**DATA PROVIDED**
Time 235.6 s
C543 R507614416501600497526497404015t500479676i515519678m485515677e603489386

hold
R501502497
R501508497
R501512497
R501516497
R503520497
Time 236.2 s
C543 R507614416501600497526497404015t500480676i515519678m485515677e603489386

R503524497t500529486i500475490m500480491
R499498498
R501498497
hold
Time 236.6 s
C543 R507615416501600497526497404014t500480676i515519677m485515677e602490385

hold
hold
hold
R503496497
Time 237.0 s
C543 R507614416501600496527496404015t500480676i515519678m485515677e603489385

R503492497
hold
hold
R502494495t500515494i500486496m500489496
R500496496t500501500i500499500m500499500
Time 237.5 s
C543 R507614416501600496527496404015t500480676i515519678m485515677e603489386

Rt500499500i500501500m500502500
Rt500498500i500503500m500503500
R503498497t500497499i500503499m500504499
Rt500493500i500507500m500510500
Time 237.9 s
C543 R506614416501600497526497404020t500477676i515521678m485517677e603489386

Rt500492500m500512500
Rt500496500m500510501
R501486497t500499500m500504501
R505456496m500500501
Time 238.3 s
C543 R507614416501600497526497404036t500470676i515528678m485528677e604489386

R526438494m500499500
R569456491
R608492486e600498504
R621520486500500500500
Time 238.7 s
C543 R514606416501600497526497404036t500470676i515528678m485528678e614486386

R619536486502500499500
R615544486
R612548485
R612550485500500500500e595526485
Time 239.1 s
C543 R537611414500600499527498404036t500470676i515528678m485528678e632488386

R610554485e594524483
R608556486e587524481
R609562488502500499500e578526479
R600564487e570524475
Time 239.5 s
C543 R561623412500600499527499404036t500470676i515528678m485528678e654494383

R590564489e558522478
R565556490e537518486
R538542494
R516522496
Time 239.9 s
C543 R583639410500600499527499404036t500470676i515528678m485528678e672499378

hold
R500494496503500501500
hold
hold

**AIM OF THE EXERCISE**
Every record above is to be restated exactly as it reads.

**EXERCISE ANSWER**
Time 235.6 s
C543 R507614416501600497526497404015t500479676i515519678m485515677e603489386

hold
R501502497
R501508497
R501512497
R501516497
R503520497
Time 236.2 s
C543 R507614416501600497526497404015t500480676i515519678m485515677e603489386

R503524497t500529486i500475490m500480491
R499498498
R501498497
hold
Time 236.6 s
C543 R507615416501600497526497404014t500480676i515519677m485515677e602490385

hold
hold
hold
R503496497
Time 237.0 s
C543 R507614416501600496527496404015t500480676i515519678m485515677e603489385

R503492497
hold
hold
R502494495t500515494i500486496m500489496
R500496496t500501500i500499500m500499500
Time 237.5 s
C543 R507614416501600496527496404015t500480676i515519678m485515677e603489386

Rt500499500i500501500m500502500
Rt500498500i500503500m500503500
R503498497t500497499i500503499m500504499
Rt500493500i500507500m500510500
Time 237.9 s
C543 R506614416501600497526497404020t500477676i515521678m485517677e603489386

Rt500492500m500512500
Rt500496500m500510501
R501486497t500499500m500504501
R505456496m500500501
Time 238.3 s
C543 R507614416501600497526497404036t500470676i515528678m485528677e604489386

R526438494m500499500
R569456491
R608492486e600498504
R621520486500500500500
Time 238.7 s
C543 R514606416501600497526497404036t500470676i515528678m485528678e614486386

R619536486502500499500
R615544486
R612548485
R612550485500500500500e595526485
Time 239.1 s
C543 R537611414500600499527498404036t500470676i515528678m485528678e632488386

R610554485e594524483
R608556486e587524481
R609562488502500499500e578526479
R600564487e570524475
Time 239.5 s
C543 R561623412500600499527499404036t500470676i515528678m485528678e654494383

R590564489e558522478
R565556490e537518486
R538542494
R516522496
Time 239.9 s
C543 R583639410500600499527499404036t500470676i515528678m485528678e672499378

hold
R500494496503500501500
hold
hold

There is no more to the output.